Controlled stochastic processes for simulated annealing
Vincent Molin, Axel Ringh, Moritz Schauer, Akash Sharma
TL;DR
This work recasts simulated annealing as a time-evolving curve of Gibbs measures $t\mapsto \mu_t$ and proves there exists a minimal-norm velocity field $v_t$ solving the continuity equation $\partial_t\mu_t+\nabla\cdot(v_t\mu_t)=0$ that can guide particles along arbitrarily fast cooling. The velocity field is characterized via optimal transport, and in the Gaussian case it reduces to a simple linear form $v_t(x)=-\frac{\beta'(t)}{2\beta(t)}x$, while in general it is the gradient of a potential solving an elliptic PDE tied to the operator $\mathcal{L}_t=\frac{1}{\beta(t)}\Delta-\langle\nabla U,\nabla\cdot\rangle$. Leveraging $v_t$, the authors construct diffusion and piecewise deterministic Markov processes whose time marginals align with $\mu_t$, and develop tractable OT-based approximations via self-normalized importance sampling to implement an interacting-particle acceleration scheme. Numerical experiments on a double-well potential and standard benchmark functions demonstrate that velocity-guided transport enhances escape from local minima and accelerates convergence relative to classical SA dynamics. The framework thus provides a principled route to bypass logarithmic cooling constraints through transport-based control, with practical particle algorithms that scale to multidimensional optimization tasks.
Abstract
Simulated annealing solves global optimization problems by means of a random walk in a cooling energy landscape based on the objective function and a temperature parameter.

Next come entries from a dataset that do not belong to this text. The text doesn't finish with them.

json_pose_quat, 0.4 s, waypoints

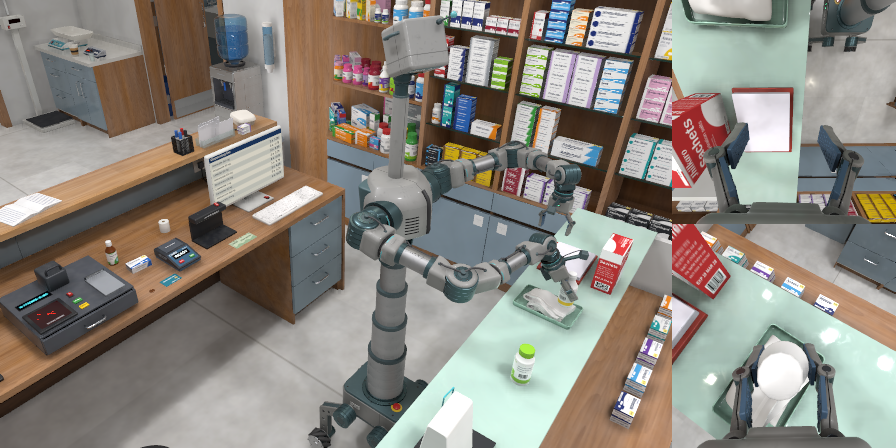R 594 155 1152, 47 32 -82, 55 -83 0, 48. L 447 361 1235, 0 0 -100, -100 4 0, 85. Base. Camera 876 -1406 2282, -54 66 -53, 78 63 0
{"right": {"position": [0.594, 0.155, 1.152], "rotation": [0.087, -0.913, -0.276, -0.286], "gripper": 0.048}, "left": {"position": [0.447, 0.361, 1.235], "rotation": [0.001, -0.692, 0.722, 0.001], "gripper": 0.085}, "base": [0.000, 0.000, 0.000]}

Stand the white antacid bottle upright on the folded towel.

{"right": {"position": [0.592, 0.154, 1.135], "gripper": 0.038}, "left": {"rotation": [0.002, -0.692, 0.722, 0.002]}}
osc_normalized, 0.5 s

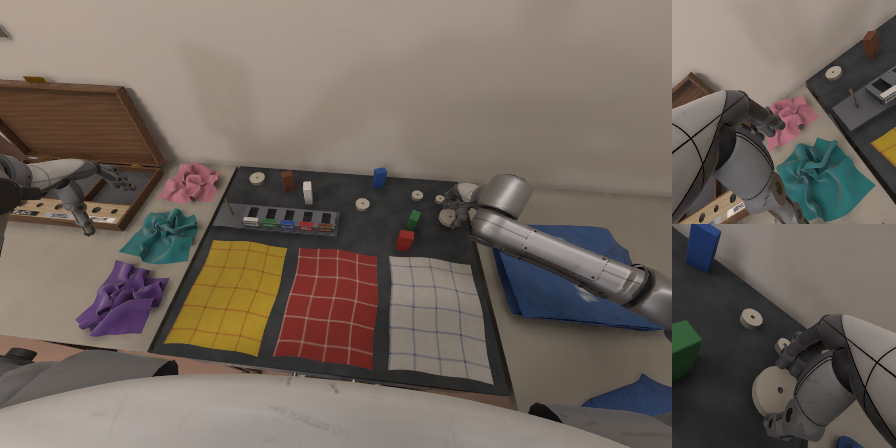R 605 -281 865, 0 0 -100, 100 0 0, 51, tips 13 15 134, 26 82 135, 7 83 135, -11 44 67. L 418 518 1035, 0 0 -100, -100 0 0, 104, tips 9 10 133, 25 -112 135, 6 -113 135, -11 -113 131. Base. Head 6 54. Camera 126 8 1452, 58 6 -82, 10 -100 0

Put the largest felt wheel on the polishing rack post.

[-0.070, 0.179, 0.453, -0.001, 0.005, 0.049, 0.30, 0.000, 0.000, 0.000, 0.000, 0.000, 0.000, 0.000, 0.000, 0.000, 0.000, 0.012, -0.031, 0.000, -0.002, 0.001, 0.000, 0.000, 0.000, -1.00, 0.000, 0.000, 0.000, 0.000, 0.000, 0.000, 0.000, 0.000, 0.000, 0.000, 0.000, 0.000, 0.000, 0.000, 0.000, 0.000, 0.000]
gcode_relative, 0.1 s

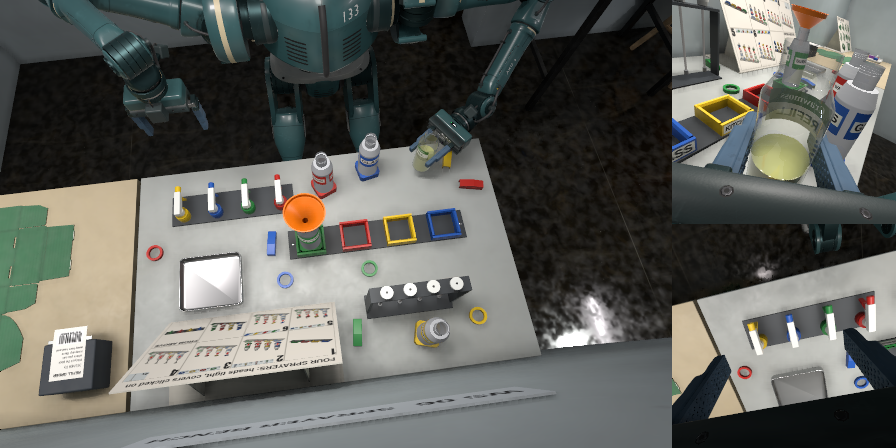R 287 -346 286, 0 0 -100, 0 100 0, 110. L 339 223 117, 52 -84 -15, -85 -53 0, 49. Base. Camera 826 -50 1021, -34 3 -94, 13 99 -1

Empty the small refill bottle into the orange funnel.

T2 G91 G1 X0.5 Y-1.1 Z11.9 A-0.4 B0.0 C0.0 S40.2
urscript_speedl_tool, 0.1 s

However, if the temperature is decreased too quickly, this procedure often gets stuck in suboptimal local minima. In this work, we consider the cooling landscape as a curve of probability measures. We prove the existence of a minimal norm velocity field which solves the continuity equation, a differential equation that governs the evolution of the aforementioned curve. The solution is the weak gradient of an integrable function, which is in line with the interpretation of the velocity field as a derivative of optimal transport maps. We show that controlling stochastic annealing processes by superimposing this velocity field would allow them to follow arbitrarily fast cooling schedules. Here we consider annealing processes based on diffusions and piecewise deterministic Markov processes. Based on convergent optimal transport-based approximations to this control, we design a novel interacting particle--based optimization method that accelerates annealing. We validate this accelerating behaviour in numerical experiments.